The final plan to shutter the Sonoma Developmental Center in 2018 was submitted last week. A response from the state Legislature may not come until early next year.
After just three months of an accelerated public input period regarding the planned closure of the Sonoma Developmental Center, the Department of Developmental Services submitted its required Plan for Closure to the California State Legislature on Oct. 1.
As expected from the earlier draft closure plan released two scant weeks earlier, on Sept. 15, the final plan hews closely to the department’s model of the Lanterman closure in 2014, and seems to give scant weight to the hours of public testimony from guardians and parents of SDC residents, current and past employees, the Transform SDC coalition and other stakeholders.
“I think it is a continuation towards a fast track to closure,” said Kathleen Miller of the SDC Parent Hospital Association. “Our loved ones appear expendable.”
Following the draft report’s issue, DDS did hold a second public testimony session, on Sept. 21 in Sonoma. Some of the comments and suggestions from that session were added to the final report, according to a bullet-point “summary of changes” issued by the department with its final report. Forty-seven people testified at that meeting, and another 42 submitted comments by email or online.
The report characterized those additional comments as “reflecting” earlier public comment on the issues surrounding the facility’s closure. These include “the need for services to be established at SDC in perpetuity, further concerns that the proposed closure timeline is too short, requests that the plan needs to include safety-net services and a better description of what happens if individuals ‘fail’ in the community, [and] requests that the Department address the emotional and spiritual needs of individuals in transition.”
Advocates for building homes and services on the present Eldridge site to “serve the individuals at SDC, as well as those in the community that may have parallel needs,” were also recognized.

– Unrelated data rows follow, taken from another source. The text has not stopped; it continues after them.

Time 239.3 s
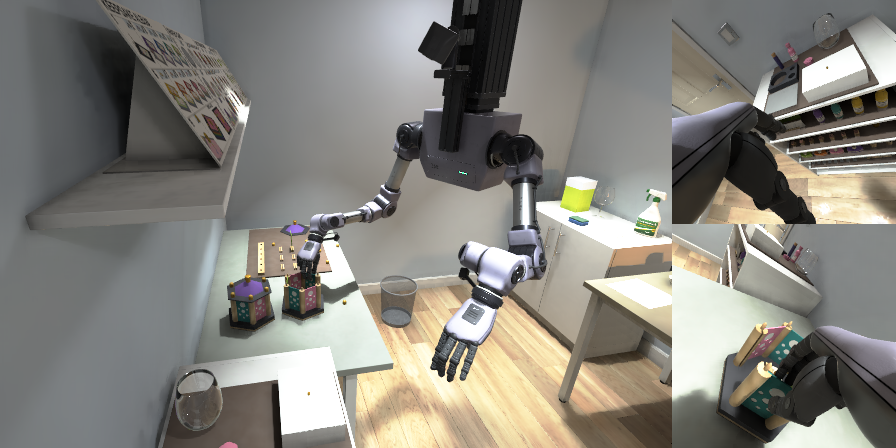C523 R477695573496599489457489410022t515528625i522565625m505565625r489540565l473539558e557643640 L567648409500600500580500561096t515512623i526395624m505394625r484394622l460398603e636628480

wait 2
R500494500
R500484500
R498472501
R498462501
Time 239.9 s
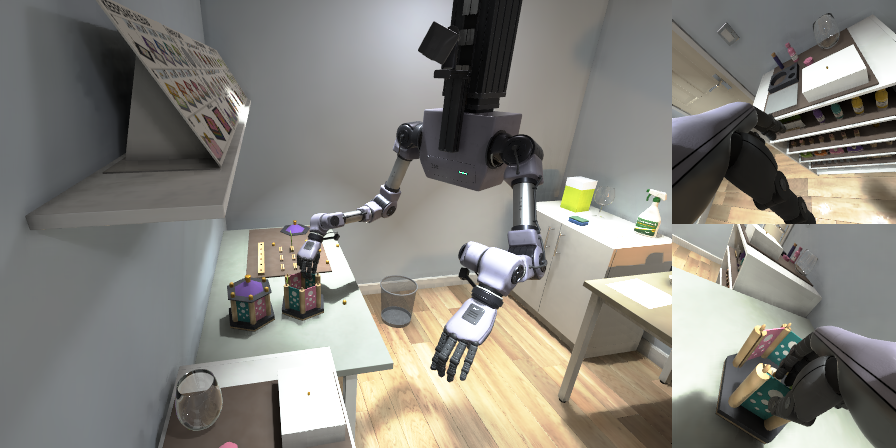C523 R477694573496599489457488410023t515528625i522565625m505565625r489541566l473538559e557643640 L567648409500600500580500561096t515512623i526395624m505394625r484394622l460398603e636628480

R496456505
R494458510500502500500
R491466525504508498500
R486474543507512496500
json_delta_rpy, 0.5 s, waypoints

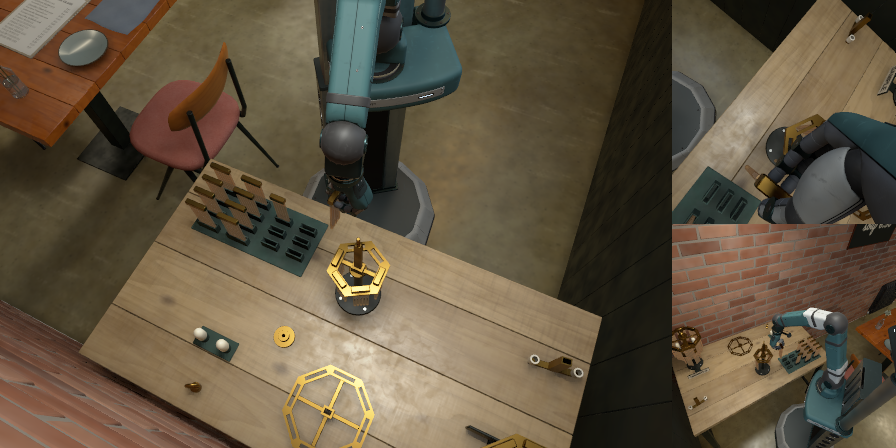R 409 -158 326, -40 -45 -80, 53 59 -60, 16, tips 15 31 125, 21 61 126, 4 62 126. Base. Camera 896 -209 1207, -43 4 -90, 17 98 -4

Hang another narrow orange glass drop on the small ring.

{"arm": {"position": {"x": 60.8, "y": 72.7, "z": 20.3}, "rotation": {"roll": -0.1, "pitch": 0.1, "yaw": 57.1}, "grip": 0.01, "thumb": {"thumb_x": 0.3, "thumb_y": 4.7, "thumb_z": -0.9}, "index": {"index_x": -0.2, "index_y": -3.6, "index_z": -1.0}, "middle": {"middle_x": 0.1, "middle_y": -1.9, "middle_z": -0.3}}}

Also added to the draft plan were impact statements from two of the state’s regional centers most involved in the current resident population at SDC, Golden Gate and Alta California regional centers. Other regional centers that have “clients” in residence at SDC include North Bay, East Bay, San Andreas and Far Northern regional centers.
Most if not all of the current SDC population – numbering 391 individuals as of Sept. 30 – are officially served by those regional centers, but in residence at SDC. While nearly all of the regional centers expressed overt support for the plan to close SDC, several of them specifically pointed out the need for adequate funding from the Legislature to continue, or begin, providing services for their clients.

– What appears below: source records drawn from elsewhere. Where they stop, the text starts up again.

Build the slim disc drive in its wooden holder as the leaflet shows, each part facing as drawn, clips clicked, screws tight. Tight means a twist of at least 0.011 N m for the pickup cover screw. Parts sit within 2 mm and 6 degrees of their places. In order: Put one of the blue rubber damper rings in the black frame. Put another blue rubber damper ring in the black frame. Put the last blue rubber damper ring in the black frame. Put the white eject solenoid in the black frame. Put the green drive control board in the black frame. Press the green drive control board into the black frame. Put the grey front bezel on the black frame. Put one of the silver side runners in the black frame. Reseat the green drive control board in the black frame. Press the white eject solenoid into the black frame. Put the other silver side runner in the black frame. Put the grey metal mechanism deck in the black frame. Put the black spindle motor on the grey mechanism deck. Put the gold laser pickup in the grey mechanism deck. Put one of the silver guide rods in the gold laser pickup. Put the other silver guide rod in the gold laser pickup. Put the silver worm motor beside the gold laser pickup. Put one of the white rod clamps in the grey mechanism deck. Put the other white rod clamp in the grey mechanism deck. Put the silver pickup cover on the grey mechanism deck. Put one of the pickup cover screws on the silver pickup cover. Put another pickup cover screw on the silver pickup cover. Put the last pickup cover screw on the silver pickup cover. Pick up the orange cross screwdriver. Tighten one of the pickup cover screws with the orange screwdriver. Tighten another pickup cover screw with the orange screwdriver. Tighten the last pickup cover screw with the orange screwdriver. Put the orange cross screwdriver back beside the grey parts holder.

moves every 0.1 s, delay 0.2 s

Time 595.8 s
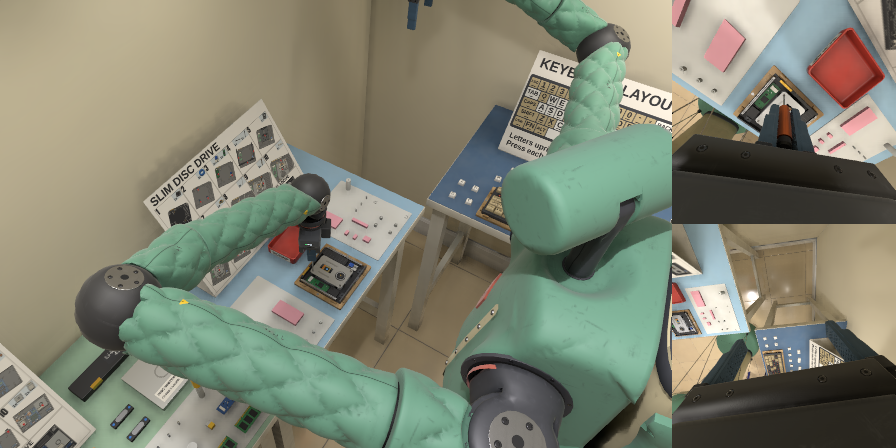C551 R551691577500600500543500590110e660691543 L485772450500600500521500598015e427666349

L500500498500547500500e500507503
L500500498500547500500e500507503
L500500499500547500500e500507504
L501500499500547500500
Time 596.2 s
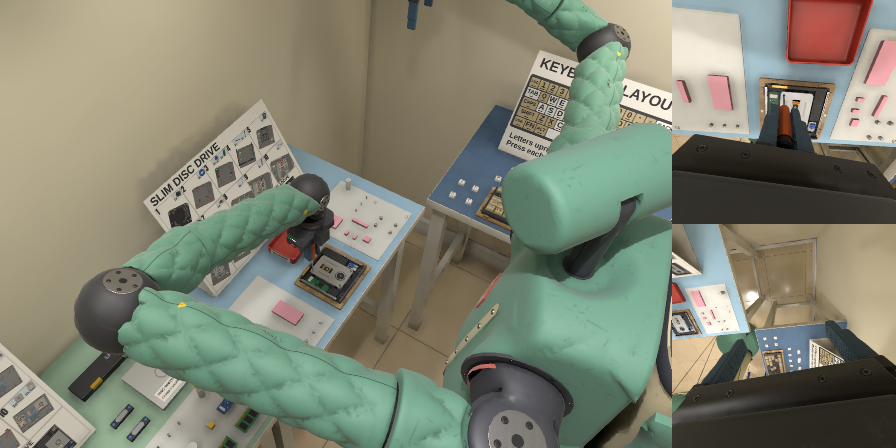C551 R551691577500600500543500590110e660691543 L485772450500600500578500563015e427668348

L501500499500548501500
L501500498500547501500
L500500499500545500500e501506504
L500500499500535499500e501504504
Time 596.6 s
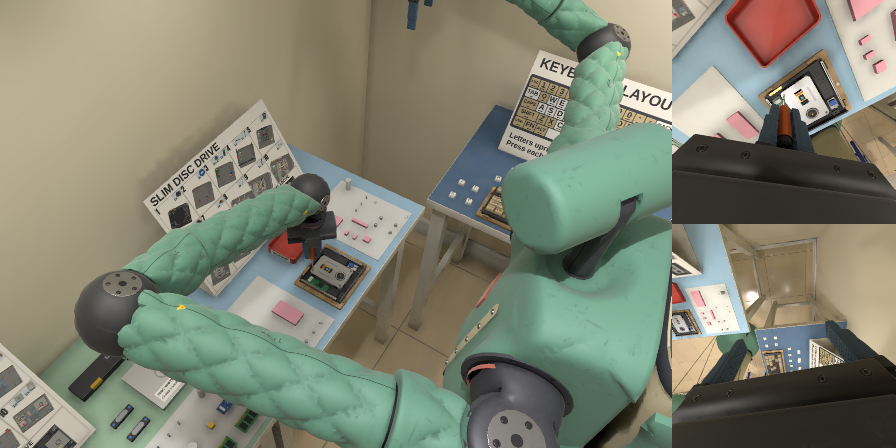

“Essential to the regional center’s ability to successfully support this policy will be adequate dollars for the regional center to provide assessment, person-centered planning, service coordination, clinical support, resource development and quality management,” read the statement from the Golden Gate Regional Center, for example.
The report was delivered by hard copy and digital email on Thursday, Oct. 1 to the Legislature, including committee consultants, as required by the Governor’s 2015-2016 budget and a trailer bill. The next response from the Legislature may not come until next year, though Sen. Mike McGuire will be convening a hearing of the Senate Human Services Committee, which he chairs, to review the closure plan before the end of the year.

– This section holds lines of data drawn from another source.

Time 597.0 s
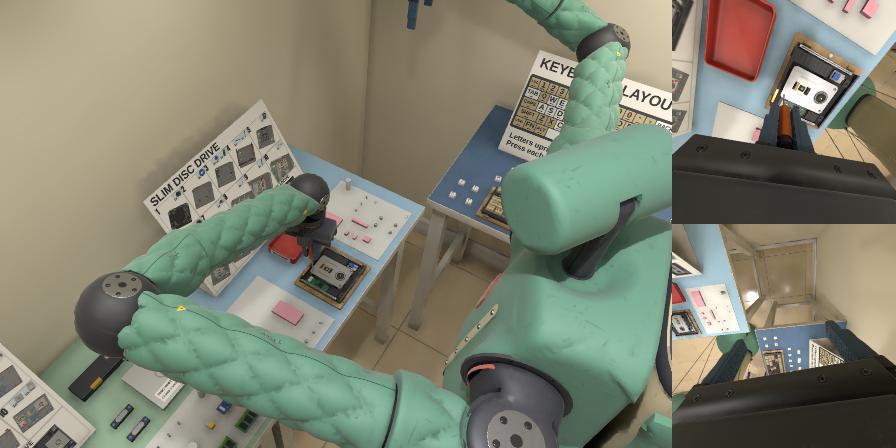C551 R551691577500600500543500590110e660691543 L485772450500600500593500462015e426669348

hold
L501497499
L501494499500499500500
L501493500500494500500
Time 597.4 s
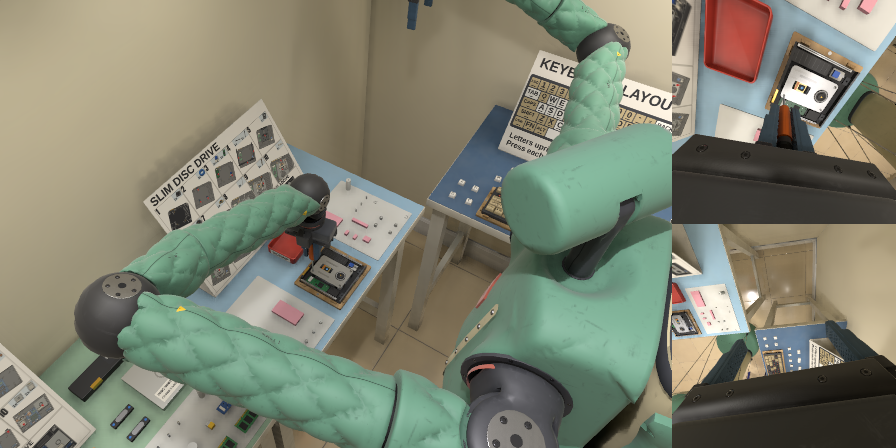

Noting that the final draft plan reflected “mostly technical and organizational changes to the draft plan that was submitted several weeks ago,” 1st District Supervisor Susan Gorin said she was in the process of evaluating the county’s “very specific interest in protecting and preserving the undeveloped land, and transferring that land into the Sonoma county regional parks, and state parks for that matter.”
The reuse of the nearly 1,000 acres where the SDC currently sits is one of the key concerns, after the health and continued care for the residents. But the DDS has shied away from addressing the property’s future disposal, saying that the issue is one for General Services, and not their department.
“We will be working with the SDC Coalition – the Sonoma Land Trust, the Parent Hospital Association and the Sonoma Ecology Center – on an approach to planning the reuse of the site,” said Gorin.
The final plan does acknowledge that the proposed moratorium on placements from SDC into community facilities is a “significant theme of stakeholder feedback,” but the department’s rebuttal to that concern is once again that such a moratorium is “unnecessary and contrary to law.”
“A moratorium would prevent placement out of SDC of individuals for whom appropriate community services and supports have been identified and are available,” reads the report. “Moreover, a moratorium on placements from SDC would violate residents’ rights not only under the Lanterman Act but also under federal law, including the Americans with Disabilities Act.”
“We are going to be advocating for continuing services and housing on the site as the closure plan continues to be implemented,” said Gorin firmly.
Similarly, concerns about the fate of the current 1,300 employees at SDC are acknowledged, but not really solved. “It is unclear as to what specific economic effects the closure will have at this time, although stakeholders note the economic impact could be significant,” according to the report.